Sudah lama si gadis ingin menceritakan ini semua pada dunia. Terlalu dalam ia menyimpan semua ini untuk dirinya sendiri. Sekarang adalah waktunya bagi si gadis untuk meluapkannya.
Kisah ini ia alami bahkan sebelum usianya genap empat belas tahun. Ketika itu, ia hanya siswi SMP biasa yang selalu menjepit rambut keritingnya dan cukup sering bolak-balik ke kantin hanya untuk jajan makanan murah dan minuman kemasan seraya mengobrol dengan teman-temannya.

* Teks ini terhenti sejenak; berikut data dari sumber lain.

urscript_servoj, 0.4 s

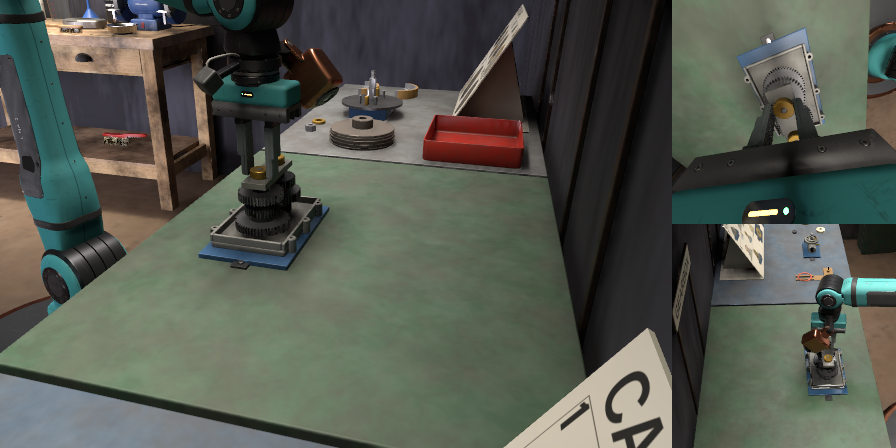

Ia begitu sibuk dengan dunianya sendiri; tak sadar dirinya kerap diperhatikan seorang pemuda sebayanya.
Hingga akhirnya, si pemilik rambut keriting sebahu itu mendapati sang pemuda tersenyum padanya. Senyum yang tulus. Kelewat tulus, malah. Hanya saja, si gadis malah kebingungan alih-alih membalas senyum itu.
Padahal, si pemuda seolah tak ada kapoknya untuk tersenyum pada gadis itu. Mungkin, si pemuda juga merasa malu. Tak pernah ada sapaan apalagi percakapan di antara mereka.
Gadis yang malang. Di saat hatinya mulai berdebar-debar tak keruan setiap kali ia berada di sekitar si pemuda, senyum tulus itu tak pernah lagi dialamatkan padanya. Tersebarlah kabar—ralat, fakta—bahwa si pemuda berpacaran dengan gadis lain. Si jago basket berpacaran dengan gadis cantik berambut panjang. Bagaimana itu bisa terjadi? Si gadis malang tentu saja tak tahu.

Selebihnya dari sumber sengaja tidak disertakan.